I’ll see if I can explain it to you here. My “Abstainer Bias” alcohol card reminds me that the J-curve in alcohol is thought (by some) to be a result of the fact that abstainers are a very different population than infrequent drinkers. If you take a population that has a drink a week and one that has a drink a night they are going to be roughly comparable population. But _zero_ drinks, now that’s a special number. People doing zero drinks in our culture are generally doing zero drinks for a reason. It might be religious reasons. It might be health reasons. It might be they’re a former alcoholic. It might be that at an advanced age, they don’t handle it well any more.
So that curve in alcohol is likely not a cause-effect curve telling you to drink “just the right amount of alcohol” to get in the alcohol Goldilocks zone, it’s probably a normal dose-response curve where each bit of more alcohol = just slightly more death, no matter how much you drink. We know this, because if we take out people that abstain from alcohol entirely, the J-curve goes away.
This happens in my head in about three seconds, by the way. “Oh, right, abstainer bias!”
So if I want to make a link from Salt J-Curve to Abstainer Bias, what would it say? Can salt have an abstainer bias too? Let’s look at the chart again.

This is just a guess, or the fragment of an idea, but where would you expect people with high blood pressure to be? Well, I’d expect them to be two places on this graph. I’d expect the people with very high sodium intake to be have a lot of cases based on cause/effect.
But I’d also expect a lot of people with heart conditions and high blood pressure to be abstaining from salt, and would assume they cluster at the bottom.
So I write up a link at the bottom. “The J-curve here may be just another example of [[Abstainer Bias]]” and link to the card.
This process, beginning to end takes about 3-5 minutes. I’ve done it hundreds of times since November, and now have a library of stuff which produces neat connections about half the time I use it. It took a long time to get here, a lot of work, but I am not kidding when I say it’s a superpower. Or as I said to David Wiley a while back, “My main pitch for this thing is this — it’s made me smarter. A *lot* smarter.”
It does that by forcing me to suspend my reaction to things until I’ve summarized them and connected them to previous knowledge. It forces me to confront contradictions between new knowledge and previous knowledge, and see unexpected parallels across multiple domains. It forces me to constantly review, rehearse, revise, and update old knowledge.
What do other social media solutions do?

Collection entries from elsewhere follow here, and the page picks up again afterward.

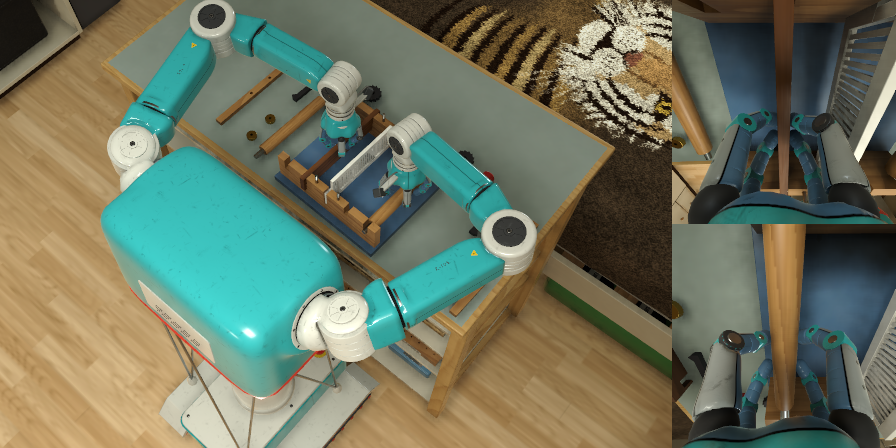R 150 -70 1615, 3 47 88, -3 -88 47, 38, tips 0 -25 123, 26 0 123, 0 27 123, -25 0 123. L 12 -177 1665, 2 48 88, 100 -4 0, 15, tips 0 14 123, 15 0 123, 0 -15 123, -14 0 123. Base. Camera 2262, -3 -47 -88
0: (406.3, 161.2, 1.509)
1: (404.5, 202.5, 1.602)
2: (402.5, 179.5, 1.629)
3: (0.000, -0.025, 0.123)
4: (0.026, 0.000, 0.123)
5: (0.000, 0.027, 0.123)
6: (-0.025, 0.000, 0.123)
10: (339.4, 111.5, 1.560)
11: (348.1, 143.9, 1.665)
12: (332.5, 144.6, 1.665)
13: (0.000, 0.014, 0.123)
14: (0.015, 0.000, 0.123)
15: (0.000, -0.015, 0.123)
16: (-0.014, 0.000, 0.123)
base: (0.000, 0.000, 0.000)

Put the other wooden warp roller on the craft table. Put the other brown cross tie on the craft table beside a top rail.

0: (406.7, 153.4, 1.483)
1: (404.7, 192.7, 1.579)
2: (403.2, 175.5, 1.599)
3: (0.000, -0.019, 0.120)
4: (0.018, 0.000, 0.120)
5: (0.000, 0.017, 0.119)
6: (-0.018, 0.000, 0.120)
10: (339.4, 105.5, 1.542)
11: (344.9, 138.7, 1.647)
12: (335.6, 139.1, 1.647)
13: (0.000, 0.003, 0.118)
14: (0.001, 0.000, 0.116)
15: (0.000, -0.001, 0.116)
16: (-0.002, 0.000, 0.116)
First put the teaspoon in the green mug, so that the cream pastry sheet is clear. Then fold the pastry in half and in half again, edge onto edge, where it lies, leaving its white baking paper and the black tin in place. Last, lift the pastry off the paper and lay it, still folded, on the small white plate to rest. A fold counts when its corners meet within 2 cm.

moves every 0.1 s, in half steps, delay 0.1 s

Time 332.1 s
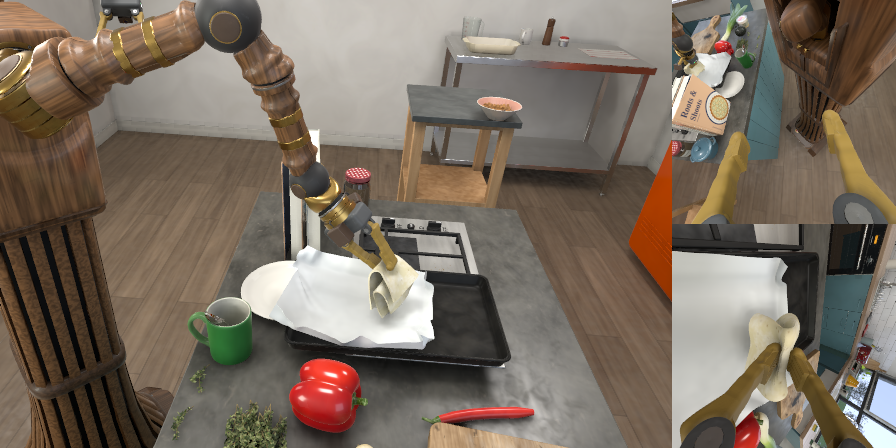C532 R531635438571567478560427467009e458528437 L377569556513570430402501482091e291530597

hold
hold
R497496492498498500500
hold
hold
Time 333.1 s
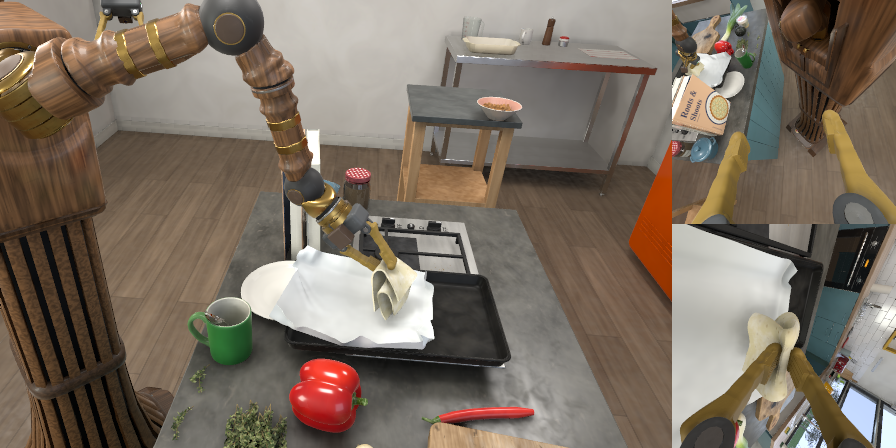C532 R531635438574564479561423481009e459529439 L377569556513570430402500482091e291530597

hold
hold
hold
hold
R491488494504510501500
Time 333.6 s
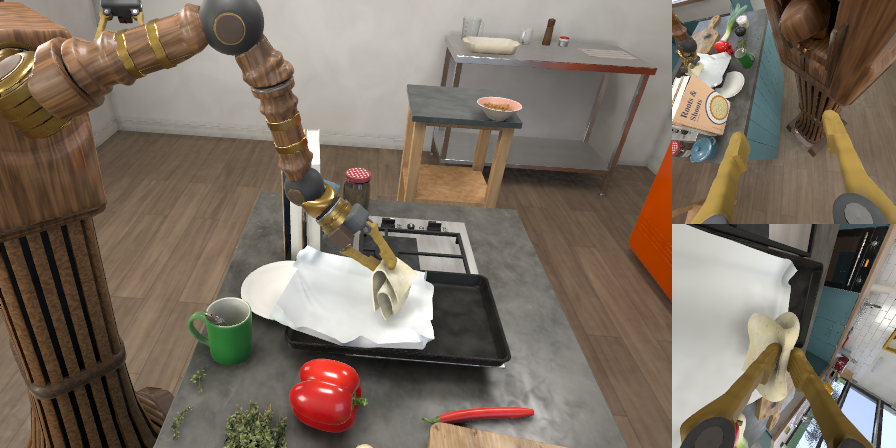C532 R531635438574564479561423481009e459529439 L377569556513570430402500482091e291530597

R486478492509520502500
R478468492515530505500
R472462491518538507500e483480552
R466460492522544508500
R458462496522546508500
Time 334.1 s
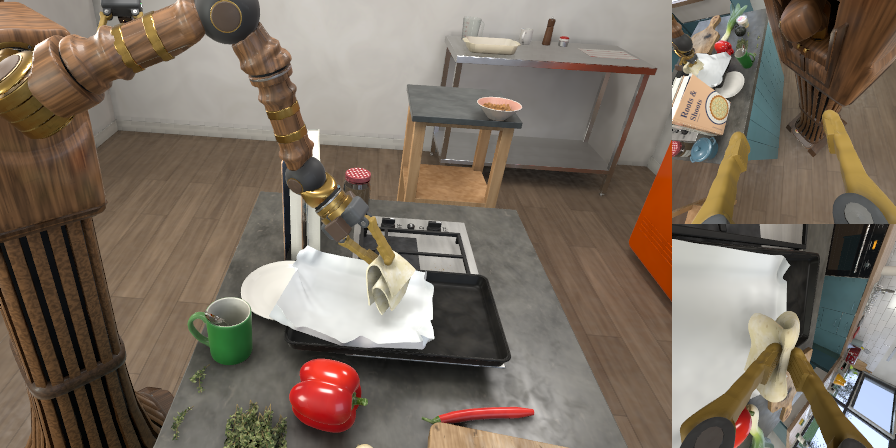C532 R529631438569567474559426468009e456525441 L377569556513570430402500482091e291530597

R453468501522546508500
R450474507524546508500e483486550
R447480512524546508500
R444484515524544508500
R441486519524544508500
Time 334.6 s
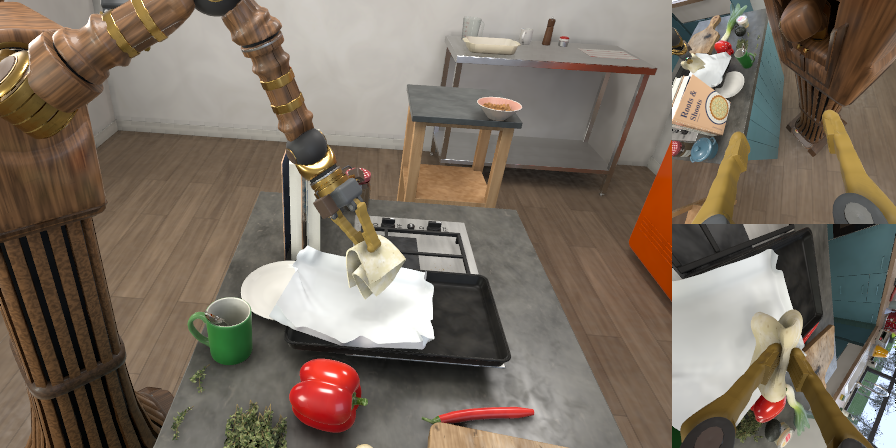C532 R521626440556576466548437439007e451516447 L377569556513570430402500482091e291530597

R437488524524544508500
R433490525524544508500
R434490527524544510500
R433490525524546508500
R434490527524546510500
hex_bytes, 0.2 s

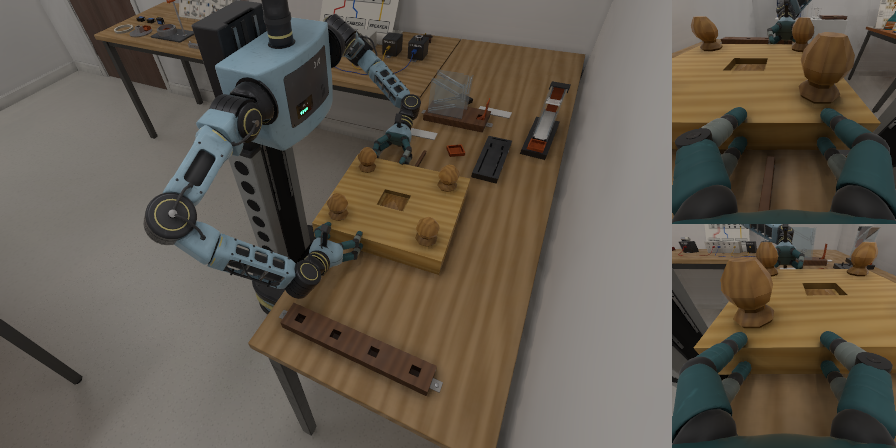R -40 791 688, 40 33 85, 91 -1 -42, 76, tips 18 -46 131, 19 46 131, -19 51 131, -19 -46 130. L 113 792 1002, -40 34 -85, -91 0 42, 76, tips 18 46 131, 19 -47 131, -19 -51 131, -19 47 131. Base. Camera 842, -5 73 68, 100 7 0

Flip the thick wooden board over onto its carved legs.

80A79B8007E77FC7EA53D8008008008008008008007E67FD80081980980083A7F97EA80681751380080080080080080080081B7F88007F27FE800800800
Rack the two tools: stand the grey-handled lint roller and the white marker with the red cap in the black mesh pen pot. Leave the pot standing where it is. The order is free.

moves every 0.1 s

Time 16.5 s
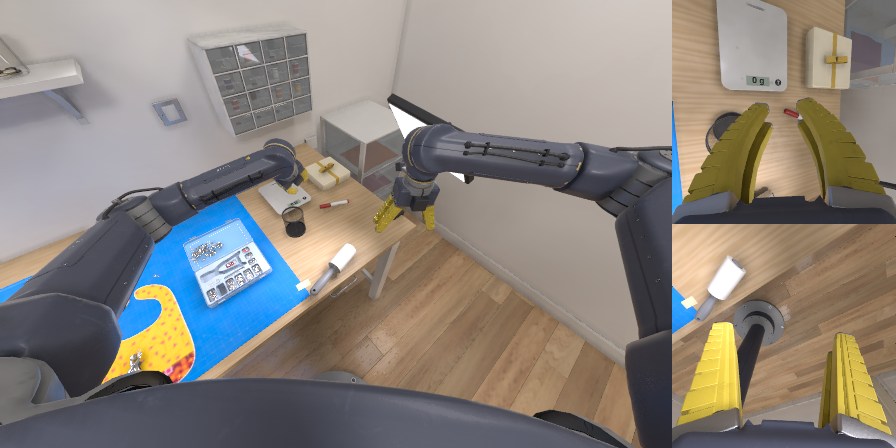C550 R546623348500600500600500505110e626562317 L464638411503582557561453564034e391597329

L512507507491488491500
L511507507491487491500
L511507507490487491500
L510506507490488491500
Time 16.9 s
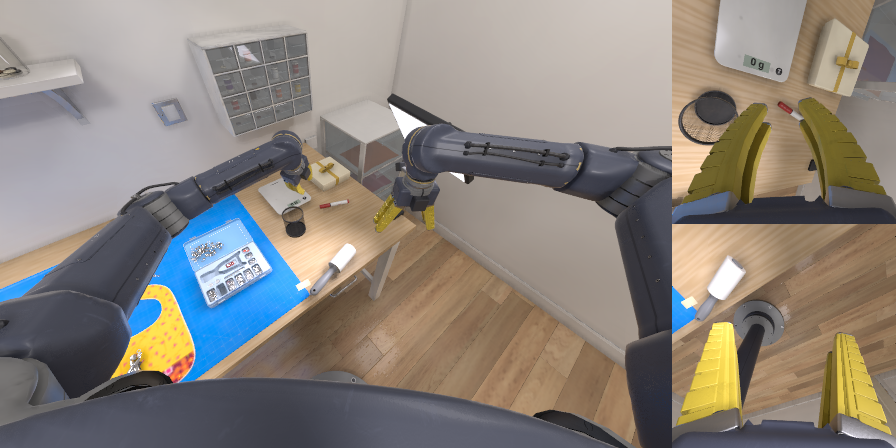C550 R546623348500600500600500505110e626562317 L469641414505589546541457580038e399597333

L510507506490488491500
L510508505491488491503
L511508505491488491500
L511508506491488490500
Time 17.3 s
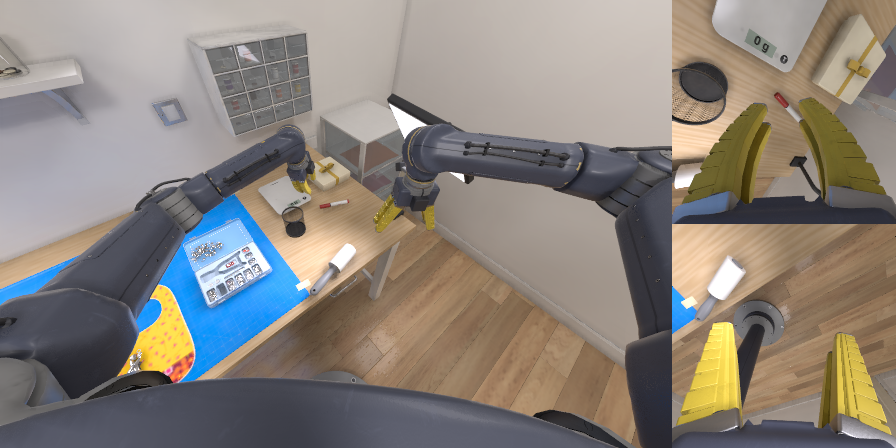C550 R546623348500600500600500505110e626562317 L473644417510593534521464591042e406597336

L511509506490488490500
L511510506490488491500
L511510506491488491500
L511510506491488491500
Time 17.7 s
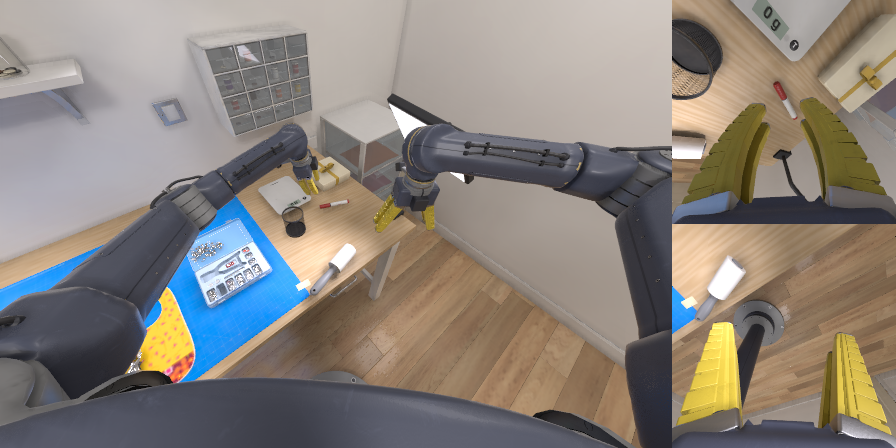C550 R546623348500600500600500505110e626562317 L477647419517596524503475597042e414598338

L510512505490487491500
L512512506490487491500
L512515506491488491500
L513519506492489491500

They allow you to comment on it, to share it. They ask you to react immediately, preferably with a quick opinion. They push you to always look at the new — never connect or revisit the old. They treat your reaction — your feelings about the thing — as the center of your media universe.
Can any of this be good for learning? For empathy? For innovation?
Of course, doing it this Wikity way takes time. The more you put in your library, the more useful it gets, the more it feels — honestly– like a superpower. But I don’t know how to market that to a culture used to gratification on day one, I really don’t. And I don’t know how to explain the benefits of a product that generates insights that are complex, not simple. It’s a puzzle.
What I do know is that it continually teaches me surprising things, and forces me to question my judgment. As long as it’s doing that, I guess I have to keep trying to explain it.